A review by pineapple_morgan
Sex at Dawn: The Prehistoric Origins of Modern Sexuality by Cacilda Jetha, Christopher Ryan

2.0

A very cisheteronormative look into the relationship between human sexuality, social sexual norms, and (the advent of) monogamy. I feel I gave this book simultaneously too much and not enough credit; for a book about sexuality, there is nary a whisper of LGBT+ identities and existence except for a single sentence about halfway through and a few off-hand mentions that did not dive into the ways lgbt+ lives and loves also refute the evolutionary psychology-flavored notions of the nuclear family and (cisgendered, heterosexual) monogamy that this book's entire thesis is based on.
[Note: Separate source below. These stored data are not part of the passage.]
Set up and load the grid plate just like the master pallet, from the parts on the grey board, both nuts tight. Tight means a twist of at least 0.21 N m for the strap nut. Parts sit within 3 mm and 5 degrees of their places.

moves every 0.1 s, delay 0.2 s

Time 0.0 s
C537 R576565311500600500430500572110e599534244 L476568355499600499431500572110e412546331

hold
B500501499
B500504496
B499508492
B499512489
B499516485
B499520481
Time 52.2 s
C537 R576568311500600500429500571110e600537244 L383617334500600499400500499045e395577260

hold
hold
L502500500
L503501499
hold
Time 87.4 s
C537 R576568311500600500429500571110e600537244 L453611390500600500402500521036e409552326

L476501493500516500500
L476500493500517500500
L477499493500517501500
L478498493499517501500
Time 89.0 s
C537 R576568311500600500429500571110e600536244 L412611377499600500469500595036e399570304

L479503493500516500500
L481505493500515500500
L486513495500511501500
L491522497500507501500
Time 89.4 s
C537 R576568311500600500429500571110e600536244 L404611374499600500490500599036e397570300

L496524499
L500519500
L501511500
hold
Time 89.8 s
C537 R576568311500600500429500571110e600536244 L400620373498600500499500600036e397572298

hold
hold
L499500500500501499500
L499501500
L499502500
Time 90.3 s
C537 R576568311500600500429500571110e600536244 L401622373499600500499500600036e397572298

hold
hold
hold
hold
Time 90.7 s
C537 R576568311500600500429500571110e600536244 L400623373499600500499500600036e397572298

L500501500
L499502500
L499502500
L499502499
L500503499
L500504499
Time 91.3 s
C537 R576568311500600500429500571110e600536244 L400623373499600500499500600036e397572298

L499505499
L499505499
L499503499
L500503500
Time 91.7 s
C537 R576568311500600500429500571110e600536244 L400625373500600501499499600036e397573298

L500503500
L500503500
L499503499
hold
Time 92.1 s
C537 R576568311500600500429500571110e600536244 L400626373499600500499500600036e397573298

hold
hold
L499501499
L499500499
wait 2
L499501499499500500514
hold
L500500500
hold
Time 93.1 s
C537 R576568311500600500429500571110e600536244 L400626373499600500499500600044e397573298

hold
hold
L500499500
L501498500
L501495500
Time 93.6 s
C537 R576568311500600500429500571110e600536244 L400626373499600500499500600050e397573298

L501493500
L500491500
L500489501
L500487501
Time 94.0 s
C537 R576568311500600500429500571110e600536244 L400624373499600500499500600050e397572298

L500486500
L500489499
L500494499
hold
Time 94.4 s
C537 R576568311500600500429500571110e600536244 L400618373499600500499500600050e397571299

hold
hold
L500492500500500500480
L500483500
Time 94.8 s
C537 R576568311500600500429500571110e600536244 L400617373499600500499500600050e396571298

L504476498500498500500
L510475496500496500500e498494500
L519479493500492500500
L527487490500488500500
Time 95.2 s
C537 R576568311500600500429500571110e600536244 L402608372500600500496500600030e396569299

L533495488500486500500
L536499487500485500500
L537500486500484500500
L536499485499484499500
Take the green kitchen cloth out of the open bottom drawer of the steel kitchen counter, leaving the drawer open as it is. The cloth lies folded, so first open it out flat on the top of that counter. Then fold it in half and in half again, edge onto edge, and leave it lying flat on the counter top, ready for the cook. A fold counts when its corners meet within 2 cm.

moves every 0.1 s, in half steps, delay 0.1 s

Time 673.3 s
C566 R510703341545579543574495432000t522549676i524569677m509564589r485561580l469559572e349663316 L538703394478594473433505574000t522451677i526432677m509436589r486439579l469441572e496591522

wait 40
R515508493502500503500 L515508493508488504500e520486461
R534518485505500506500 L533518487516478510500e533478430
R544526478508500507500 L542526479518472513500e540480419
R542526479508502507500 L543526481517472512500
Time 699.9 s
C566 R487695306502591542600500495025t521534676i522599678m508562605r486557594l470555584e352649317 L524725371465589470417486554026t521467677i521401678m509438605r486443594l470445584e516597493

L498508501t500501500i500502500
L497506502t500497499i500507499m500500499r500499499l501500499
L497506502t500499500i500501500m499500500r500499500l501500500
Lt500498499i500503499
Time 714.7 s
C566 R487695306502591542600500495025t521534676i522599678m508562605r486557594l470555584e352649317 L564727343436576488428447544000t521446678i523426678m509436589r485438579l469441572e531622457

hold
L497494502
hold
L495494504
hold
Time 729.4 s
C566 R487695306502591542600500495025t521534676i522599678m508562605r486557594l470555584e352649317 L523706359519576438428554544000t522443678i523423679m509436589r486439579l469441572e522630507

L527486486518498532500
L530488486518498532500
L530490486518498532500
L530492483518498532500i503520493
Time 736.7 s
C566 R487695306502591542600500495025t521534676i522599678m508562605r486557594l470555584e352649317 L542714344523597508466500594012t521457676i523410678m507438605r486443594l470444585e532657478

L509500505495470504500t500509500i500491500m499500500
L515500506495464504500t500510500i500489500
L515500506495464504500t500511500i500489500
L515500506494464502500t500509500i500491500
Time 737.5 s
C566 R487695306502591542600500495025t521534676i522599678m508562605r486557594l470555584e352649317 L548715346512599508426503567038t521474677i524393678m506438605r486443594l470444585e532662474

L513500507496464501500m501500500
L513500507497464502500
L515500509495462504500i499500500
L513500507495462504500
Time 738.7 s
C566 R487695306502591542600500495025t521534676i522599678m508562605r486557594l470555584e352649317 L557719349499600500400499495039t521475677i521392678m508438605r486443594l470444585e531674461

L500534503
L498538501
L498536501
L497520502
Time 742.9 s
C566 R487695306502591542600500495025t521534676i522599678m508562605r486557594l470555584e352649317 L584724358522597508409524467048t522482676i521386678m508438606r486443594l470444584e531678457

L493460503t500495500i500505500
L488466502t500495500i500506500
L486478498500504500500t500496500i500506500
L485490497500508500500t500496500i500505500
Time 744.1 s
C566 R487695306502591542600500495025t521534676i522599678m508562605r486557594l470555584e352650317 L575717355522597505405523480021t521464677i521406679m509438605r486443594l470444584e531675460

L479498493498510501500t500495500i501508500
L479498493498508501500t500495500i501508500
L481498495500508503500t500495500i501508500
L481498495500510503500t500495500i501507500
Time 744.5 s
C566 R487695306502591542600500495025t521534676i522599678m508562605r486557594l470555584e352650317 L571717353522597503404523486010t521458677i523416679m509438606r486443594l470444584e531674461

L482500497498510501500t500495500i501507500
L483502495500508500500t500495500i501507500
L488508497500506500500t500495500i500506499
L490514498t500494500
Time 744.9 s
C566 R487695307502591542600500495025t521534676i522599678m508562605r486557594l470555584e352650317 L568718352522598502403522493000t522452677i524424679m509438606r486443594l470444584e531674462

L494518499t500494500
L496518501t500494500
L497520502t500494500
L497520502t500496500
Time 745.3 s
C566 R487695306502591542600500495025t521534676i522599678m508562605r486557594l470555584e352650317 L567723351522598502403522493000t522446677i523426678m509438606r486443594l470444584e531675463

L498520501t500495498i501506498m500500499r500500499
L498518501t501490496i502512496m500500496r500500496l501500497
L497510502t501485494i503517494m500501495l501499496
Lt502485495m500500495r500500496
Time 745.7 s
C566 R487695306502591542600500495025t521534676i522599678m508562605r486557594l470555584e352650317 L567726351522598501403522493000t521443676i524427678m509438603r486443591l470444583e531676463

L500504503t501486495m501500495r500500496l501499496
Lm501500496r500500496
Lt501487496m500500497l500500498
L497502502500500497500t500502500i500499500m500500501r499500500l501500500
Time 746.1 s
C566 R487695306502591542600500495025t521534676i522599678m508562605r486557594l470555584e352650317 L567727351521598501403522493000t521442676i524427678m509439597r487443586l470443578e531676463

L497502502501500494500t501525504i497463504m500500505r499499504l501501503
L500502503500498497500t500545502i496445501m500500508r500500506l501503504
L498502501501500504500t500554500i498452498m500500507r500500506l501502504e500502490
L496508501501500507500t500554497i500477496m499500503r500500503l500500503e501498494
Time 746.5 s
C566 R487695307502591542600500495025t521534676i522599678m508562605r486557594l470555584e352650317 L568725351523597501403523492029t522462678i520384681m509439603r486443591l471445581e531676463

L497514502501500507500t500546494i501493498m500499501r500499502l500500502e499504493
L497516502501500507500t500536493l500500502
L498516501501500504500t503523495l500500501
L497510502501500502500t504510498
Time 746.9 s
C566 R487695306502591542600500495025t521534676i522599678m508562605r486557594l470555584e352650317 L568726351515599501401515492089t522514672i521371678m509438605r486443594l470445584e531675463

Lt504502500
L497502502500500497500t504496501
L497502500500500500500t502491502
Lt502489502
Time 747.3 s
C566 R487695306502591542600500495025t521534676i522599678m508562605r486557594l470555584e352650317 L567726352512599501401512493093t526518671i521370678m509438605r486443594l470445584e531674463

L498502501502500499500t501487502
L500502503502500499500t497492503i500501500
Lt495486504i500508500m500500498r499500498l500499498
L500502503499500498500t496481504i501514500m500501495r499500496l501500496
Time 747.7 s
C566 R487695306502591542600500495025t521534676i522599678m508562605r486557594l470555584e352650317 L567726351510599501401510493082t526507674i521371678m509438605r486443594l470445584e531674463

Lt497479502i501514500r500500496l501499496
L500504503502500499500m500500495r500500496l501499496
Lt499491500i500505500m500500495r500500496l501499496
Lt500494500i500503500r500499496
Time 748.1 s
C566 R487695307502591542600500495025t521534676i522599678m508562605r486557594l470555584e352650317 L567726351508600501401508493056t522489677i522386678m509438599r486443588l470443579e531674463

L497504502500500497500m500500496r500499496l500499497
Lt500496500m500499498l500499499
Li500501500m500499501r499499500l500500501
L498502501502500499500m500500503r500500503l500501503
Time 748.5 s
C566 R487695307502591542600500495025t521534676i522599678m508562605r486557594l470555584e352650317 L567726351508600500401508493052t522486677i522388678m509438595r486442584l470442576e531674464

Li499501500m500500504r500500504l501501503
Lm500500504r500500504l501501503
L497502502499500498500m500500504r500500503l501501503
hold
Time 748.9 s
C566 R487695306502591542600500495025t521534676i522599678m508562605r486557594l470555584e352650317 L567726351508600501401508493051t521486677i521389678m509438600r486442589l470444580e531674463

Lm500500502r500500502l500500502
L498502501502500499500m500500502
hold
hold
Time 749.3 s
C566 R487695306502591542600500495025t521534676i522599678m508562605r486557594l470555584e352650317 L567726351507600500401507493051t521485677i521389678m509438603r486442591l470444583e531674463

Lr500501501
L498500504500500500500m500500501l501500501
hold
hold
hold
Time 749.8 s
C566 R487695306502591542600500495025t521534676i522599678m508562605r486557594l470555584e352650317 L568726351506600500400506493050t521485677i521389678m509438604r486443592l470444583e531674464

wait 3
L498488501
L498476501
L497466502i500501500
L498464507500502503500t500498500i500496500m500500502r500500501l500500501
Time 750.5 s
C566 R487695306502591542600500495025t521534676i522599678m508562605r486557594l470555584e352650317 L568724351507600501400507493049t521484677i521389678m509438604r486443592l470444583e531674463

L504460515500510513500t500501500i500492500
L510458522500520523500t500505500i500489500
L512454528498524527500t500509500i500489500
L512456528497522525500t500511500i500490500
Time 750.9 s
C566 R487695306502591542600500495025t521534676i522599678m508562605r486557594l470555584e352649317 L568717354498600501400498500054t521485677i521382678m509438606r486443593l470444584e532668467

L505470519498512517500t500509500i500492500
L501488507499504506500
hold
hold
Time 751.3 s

I spent so much of this book asking where are all the gay people? It caused no small amount of frustration for me and as such takes up the bulk of this review. The authors also dip into some good old-fashioned gender/bioessentialism, but thankfully most examples are only noted in order to be refuted later in the book. Outside of this, there's no denying it was a very engaging read, full of interesting anecdotes, science and scientific history, and eyebrow-raising at unhealthy societal norms then and now. Of course, over the course of reading this review I have done a bit more digging and it turns out a lot of the supposed science in this book is tenuous at best, which just adds to the frustration and lowered my initial score of 3 stars down to 2. Thanks, but I'll stick to books like The Ethical Slut or Polysecure for all my non-monogamous nonfiction needs.